BMC Endocrine Disorders volume 25, Article number: 131 (2025) Cite this article

Abstract

Objective

We aimed to investigate the expression of lncRNA Kcnq1ot1 in T2DM patients with OA, as well as its correlation with serum inflammatory factors and clinical outcomes of the patients.

Methods

This prospective observational cohort study included a total of 50 patients with type 2 diabetes mellitus (T2DM), 50 patients with osteoarthritis (OA), and 51 patients with both T2DM and OA between March 2020 and March 2023. The serum TNF-α, interleukin (IL)-6, IL-1β and C-reactive protein (CRP) levels were measured using enzyme-linked immunosorbent assay (ELISA). To determine the expression of LncRNA Kcnq1ot1, RT-qPCR was used. Demographic, clinical statistics, lipid metabolism and nutritional indicators were collected. All data used SPSS 26.0 to statistical analyses.

Results

The T2DM + OA group had significantly higher BMI and LDLC levels compared to the T2DM group (p < 0.05). The serum levels of LncRNA Kcnq1ot1 were significantly higher in the T2DM + OA group compared to the OA group and T2DM group (p < 0.05).

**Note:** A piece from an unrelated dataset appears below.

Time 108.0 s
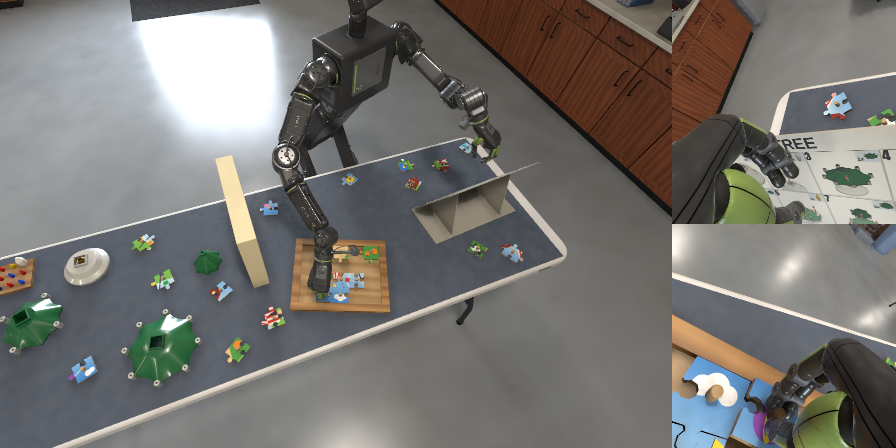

Pearson’s analysis supported a positive correlation between LncRNA Kcnq1ot1 and IL-6 and IL-1β levels. In addition, LncRNA Kcnq1ot1 could be a potential biomarker for diagnosing the occurrence of T2DM patients with OA. Moreover, LncRNA Kcnq1ot1, BMI, IL-6, Low density lipoprotein cholesterol (LDLC) were the risk factors for T2DM patients with OA.

Conclusion

This study showed that the serum LncRNA Kcnq1ot1 levels was remarkably elevated in T2DM patients with OA. This study might provide new targets and a comprehensive approach to treatment in T2DM patients with OA.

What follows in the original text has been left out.